Abstract
CPX-351 is a dual-drug liposomal encapsulation of cytarabine and daunorubicin that delivers a synergistic drug ratio. Intact CPX-351 liposomes containing the synergistic drug ratio are taken up to a greater extent by leukemia cells versus normal bone marrow cells, have a high retention of drug cargo, and have a long plasma half-life. This randomized, phase 3 study (NCT01696084) evaluated induction with CPX-351 versus conventional cytarabine/daunorubicin (7+3 regimen) in adults aged 60-75 years with newly diagnosed, treatment-related AML or AML with myelodysplasia-related changes. Patients were randomized 1:1 to receive 1 to 2 cycles of induction therapy with CPX-351 (100 units/m2 [100 mg/m2 cytarabine and 44 mg/m2 daunorubicin] on Days 1, 3, and 5 [Days 1 and 3 for second induction]) or conventional 7+3 (cytarabine 100 mg/m2/day for 7 days [5 days for second induction] + daunorubicin 60 mg/m2on Days 1-3 [Days 1-2 for second induction]). Patients with complete response (CR) or CR with incomplete platelet or neutrophil recovery (CRi) could receive up to 2 consolidation cycles. Hematopoietic cell transplantation (HCT) was performed at the investigator's discretion; adverse events (AEs) occurring after HCT were not counted in the AE totals for each treatment arm. Here we present a comprehensive analysis of AEs per treatment arm in this clinical trial.
A total of309 patients were enrolled (CPX-351, n = 153; 7+3, n = 156). Baseline characteristics were balanced between arms. Patients treated with CPX-351 had significantly prolonged median overall survival (primary endpoint) compared with the 7+3 arm (9.56 vs 5.95 months, respectively; hazard ratio = 0.69 [95% CI, 0.52, 0.90]; P= 0.005). CPX-351 also resulted in a significantly higher CR+CRi rate versus 7+3 (48% vs 33%, respectively; P= 0.016) and allowed a greater proportion of patients to undergo HCT (34% vs 25%).

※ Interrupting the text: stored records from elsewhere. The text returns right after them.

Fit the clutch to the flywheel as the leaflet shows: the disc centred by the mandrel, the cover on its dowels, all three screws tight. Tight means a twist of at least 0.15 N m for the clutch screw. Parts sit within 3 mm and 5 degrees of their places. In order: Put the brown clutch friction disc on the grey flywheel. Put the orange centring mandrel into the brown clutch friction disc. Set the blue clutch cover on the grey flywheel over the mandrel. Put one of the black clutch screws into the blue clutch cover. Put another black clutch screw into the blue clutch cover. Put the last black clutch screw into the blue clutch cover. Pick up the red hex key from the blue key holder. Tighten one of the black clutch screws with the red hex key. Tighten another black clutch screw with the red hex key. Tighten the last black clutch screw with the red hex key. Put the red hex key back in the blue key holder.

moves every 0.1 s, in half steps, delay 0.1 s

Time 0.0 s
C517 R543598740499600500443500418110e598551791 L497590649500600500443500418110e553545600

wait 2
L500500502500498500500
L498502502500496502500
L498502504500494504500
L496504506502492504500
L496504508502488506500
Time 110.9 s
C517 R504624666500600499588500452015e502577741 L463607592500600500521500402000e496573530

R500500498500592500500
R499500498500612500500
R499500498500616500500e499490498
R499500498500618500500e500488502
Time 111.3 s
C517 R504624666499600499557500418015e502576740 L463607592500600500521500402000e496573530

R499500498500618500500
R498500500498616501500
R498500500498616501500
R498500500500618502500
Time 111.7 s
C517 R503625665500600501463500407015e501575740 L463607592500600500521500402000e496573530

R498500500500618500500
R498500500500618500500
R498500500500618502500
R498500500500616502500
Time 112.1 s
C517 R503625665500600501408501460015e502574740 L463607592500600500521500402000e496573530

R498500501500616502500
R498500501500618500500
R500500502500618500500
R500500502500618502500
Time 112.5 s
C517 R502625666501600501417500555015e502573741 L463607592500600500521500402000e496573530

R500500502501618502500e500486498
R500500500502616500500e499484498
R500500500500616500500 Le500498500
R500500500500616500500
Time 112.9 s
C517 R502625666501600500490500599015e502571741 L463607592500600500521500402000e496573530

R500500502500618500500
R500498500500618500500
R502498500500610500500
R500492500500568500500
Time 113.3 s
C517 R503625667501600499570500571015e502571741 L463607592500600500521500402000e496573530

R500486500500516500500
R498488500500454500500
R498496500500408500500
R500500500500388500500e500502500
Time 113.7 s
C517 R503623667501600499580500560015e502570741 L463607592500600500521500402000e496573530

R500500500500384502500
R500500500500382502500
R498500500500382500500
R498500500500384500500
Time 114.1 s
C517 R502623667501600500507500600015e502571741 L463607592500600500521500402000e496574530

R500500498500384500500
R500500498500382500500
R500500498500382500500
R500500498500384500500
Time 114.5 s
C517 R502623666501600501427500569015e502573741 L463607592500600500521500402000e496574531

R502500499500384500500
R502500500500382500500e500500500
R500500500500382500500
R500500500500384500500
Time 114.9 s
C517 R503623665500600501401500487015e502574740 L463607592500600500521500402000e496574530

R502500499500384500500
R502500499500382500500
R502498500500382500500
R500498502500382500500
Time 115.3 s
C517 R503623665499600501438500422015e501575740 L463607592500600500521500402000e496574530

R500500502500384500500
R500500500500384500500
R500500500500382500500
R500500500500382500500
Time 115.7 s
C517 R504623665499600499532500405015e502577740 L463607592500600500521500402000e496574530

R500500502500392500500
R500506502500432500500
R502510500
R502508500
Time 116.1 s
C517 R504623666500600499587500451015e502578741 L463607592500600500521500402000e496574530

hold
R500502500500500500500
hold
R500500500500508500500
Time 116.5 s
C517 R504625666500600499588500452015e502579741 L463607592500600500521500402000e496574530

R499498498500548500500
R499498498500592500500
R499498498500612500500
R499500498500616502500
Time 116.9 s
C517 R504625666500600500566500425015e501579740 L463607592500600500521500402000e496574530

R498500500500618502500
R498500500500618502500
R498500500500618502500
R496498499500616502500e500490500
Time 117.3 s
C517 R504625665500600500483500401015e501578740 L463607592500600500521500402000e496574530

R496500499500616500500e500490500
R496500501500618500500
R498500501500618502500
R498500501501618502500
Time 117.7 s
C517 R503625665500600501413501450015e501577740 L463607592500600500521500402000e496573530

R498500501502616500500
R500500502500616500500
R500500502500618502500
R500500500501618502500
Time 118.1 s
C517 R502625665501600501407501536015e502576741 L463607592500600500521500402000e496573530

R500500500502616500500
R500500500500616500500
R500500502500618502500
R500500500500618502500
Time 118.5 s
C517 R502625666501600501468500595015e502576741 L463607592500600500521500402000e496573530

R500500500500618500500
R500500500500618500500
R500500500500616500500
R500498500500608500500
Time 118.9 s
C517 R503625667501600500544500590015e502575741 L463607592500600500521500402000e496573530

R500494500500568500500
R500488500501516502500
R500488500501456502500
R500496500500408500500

Safety analyses included 153 patients who received CPX-351 and 151 patients who received 7+3. The proportions of patients who experienced individual AEs were generally comparable between the CPX-351 and 7+3 treatment arms. However, a greater proportion of patients in the CPX-351 arm received first and second consolidation (32% and 15%, respectively) than in the 7+3 arm (21% and 8%, respectively), resulting in a longer median duration of the treatment phase with CPX-351 (62 days) compared with the 7+3 arm (41 days) and, thus, a longer AE reporting period. To normalize the incidence of AEs to the reporting period, the rate of AEs (reported from the first dose date through 30 days after the end date of the treatment phase) per patient-year was calculated. The median (range) rate of AEs per patient-year was 75.68 (10.4-243.5) in the CPX-351 arm and 87.22 (11.1-248.4) in the 7+3 arm. The median (range) rate of AEs per patient-year among patients who achieved a CR+CRi was 62.97 (18.3-175.7) in the CPX-351 arm and 74.38 (29.2-159.1) in the 7+3 arm. The median (range) rate of grade ≥3 AEs per patient-year was 12.24 (0.0-79.7) with CPX-351 and 13.53 (0.0-116.9) with 7+3. In contrast to the overall rate of AEs, the median (range) rate of serious AEs per patient-year was higher in the CPX-351 arm (3.15 [0.0-36.5]) than in the 7+3 arm (0.0 [0.0-31.0]). This may be due, in part, to a greater proportion of patients in the CPX-351 arm receiving consolidation therapy in an outpatient setting (51% of patients in cycle 1 and 61% in cycle 2) compared with the 7+3 arm (6% and 0% of patients in cycles 1 and 2, respectively) as, for these patients, management of AEs may have required a move to a hospital setting, which is one of the criteria for classifying an AE as a serious AE. The most frequently reported serious AEs were febrile neutropenia (CPX-351, 8%; 7+3, 5%), respiratory failure (7%; 5%), ejection fraction decreased (6%; 6%), sepsis (8%; 3%), and pneumonia (7%; 4%). Early mortality rates were lower for patients receiving CPX-351 versus 7+3 at both 30 days (5.9% vs 10.6%, respectively) and 60 days (13.8% vs 21.2%).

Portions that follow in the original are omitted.